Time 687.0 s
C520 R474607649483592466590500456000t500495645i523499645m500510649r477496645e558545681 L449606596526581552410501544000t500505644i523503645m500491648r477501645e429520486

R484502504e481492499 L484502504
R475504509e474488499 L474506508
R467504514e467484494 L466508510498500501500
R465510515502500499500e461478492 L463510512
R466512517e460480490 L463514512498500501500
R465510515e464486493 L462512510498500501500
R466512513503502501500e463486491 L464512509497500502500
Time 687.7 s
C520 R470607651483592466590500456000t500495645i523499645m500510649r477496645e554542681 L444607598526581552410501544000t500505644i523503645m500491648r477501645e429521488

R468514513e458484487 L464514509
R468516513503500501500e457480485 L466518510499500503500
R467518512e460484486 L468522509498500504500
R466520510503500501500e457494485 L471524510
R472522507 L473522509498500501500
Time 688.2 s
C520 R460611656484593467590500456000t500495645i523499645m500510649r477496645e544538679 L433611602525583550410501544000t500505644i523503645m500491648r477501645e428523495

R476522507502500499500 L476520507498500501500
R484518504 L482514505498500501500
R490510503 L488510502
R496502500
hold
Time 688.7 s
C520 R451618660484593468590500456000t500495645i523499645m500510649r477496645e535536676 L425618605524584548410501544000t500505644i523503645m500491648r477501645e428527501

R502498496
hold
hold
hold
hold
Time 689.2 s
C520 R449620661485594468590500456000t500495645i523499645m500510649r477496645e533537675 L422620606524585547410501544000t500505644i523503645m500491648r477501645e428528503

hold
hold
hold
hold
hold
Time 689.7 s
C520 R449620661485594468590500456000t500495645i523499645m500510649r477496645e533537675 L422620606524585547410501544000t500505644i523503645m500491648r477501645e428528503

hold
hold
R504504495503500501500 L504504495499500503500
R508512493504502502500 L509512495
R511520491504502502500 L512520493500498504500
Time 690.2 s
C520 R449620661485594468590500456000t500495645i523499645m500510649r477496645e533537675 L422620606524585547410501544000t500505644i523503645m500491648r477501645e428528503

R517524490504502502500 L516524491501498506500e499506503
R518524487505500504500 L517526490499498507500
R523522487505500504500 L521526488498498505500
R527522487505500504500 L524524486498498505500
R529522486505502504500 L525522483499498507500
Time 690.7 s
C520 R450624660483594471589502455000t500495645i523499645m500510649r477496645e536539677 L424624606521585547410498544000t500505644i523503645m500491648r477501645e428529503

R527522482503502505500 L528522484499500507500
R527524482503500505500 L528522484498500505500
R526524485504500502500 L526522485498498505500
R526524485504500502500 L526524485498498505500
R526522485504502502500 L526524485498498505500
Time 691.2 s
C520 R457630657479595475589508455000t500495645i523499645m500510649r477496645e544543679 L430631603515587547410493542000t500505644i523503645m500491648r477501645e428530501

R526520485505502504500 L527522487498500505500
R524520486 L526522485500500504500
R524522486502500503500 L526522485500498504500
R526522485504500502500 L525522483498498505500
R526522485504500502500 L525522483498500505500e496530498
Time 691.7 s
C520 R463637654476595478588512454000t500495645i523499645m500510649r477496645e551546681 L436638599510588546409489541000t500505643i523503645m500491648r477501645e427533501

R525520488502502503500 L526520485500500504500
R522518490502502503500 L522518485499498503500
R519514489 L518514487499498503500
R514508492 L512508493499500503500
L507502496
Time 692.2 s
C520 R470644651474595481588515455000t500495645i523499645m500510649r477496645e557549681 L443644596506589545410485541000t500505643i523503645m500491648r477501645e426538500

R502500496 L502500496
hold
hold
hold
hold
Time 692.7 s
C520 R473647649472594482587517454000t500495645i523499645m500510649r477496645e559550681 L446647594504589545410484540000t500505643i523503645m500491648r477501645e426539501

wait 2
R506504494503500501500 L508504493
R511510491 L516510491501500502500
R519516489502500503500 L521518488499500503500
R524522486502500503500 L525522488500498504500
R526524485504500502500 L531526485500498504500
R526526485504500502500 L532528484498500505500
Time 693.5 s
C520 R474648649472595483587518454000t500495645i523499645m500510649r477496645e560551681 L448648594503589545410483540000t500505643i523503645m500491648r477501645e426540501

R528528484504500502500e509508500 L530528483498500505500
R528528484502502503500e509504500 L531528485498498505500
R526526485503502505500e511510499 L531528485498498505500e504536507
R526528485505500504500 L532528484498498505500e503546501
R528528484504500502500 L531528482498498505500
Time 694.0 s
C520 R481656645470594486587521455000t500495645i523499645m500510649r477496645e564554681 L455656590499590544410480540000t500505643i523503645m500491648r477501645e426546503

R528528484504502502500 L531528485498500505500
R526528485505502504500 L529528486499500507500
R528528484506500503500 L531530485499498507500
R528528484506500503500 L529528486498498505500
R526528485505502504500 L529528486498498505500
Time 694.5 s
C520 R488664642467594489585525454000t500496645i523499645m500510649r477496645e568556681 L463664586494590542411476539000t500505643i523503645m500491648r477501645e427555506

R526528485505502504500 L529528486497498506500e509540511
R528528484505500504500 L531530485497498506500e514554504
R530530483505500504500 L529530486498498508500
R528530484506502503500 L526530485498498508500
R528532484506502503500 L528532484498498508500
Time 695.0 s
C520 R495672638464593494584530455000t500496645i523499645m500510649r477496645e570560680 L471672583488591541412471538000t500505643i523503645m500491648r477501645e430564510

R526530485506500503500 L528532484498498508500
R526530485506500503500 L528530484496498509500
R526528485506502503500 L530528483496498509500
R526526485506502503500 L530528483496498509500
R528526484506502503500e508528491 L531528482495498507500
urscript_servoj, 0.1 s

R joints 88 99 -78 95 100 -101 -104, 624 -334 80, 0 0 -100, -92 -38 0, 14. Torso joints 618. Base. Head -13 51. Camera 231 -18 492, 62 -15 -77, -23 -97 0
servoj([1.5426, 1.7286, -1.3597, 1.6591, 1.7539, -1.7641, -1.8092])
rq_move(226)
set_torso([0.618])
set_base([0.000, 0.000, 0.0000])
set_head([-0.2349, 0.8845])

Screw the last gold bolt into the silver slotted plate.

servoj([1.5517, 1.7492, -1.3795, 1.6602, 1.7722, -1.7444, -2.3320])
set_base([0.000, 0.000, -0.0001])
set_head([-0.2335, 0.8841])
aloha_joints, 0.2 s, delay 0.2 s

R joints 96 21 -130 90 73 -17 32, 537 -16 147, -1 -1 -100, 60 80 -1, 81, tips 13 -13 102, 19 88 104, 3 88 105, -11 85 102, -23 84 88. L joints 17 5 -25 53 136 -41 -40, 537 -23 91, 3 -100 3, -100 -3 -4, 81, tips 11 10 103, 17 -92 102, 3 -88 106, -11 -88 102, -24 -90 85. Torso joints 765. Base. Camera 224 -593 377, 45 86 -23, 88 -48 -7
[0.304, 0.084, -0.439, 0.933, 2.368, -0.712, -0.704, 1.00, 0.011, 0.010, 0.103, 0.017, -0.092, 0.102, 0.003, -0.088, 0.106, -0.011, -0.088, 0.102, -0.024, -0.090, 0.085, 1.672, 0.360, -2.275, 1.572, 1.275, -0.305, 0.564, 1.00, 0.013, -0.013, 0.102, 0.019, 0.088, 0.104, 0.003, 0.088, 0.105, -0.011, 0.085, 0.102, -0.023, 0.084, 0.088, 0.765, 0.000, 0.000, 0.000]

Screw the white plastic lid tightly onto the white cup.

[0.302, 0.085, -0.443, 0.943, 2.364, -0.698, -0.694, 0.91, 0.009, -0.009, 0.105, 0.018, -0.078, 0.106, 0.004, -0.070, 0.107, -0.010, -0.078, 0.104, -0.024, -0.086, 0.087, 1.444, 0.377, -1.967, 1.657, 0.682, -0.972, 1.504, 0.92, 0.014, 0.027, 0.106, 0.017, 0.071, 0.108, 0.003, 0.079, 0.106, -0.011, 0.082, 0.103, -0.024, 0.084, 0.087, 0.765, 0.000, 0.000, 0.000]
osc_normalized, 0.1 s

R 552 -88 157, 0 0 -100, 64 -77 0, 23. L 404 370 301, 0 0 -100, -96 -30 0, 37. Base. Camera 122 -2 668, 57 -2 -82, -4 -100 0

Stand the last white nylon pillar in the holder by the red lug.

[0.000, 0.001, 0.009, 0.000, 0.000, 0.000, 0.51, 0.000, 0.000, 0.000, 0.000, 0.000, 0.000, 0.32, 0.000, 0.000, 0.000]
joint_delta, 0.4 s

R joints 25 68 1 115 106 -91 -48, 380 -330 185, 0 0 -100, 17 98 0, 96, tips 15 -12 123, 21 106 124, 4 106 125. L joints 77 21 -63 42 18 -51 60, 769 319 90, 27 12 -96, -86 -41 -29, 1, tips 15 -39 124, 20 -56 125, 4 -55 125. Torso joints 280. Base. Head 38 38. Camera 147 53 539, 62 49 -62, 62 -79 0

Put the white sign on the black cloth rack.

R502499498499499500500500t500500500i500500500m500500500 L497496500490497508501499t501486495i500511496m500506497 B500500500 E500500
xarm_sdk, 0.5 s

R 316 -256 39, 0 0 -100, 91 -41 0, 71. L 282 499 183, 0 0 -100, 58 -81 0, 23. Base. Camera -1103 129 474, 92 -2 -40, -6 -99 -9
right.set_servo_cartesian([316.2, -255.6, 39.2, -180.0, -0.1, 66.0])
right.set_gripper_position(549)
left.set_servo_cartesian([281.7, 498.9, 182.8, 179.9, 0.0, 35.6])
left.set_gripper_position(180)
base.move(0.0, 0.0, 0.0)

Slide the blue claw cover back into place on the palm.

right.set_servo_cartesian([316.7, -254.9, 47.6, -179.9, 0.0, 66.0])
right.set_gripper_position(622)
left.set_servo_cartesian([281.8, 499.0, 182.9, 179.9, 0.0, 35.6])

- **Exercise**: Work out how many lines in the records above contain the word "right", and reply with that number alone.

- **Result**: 4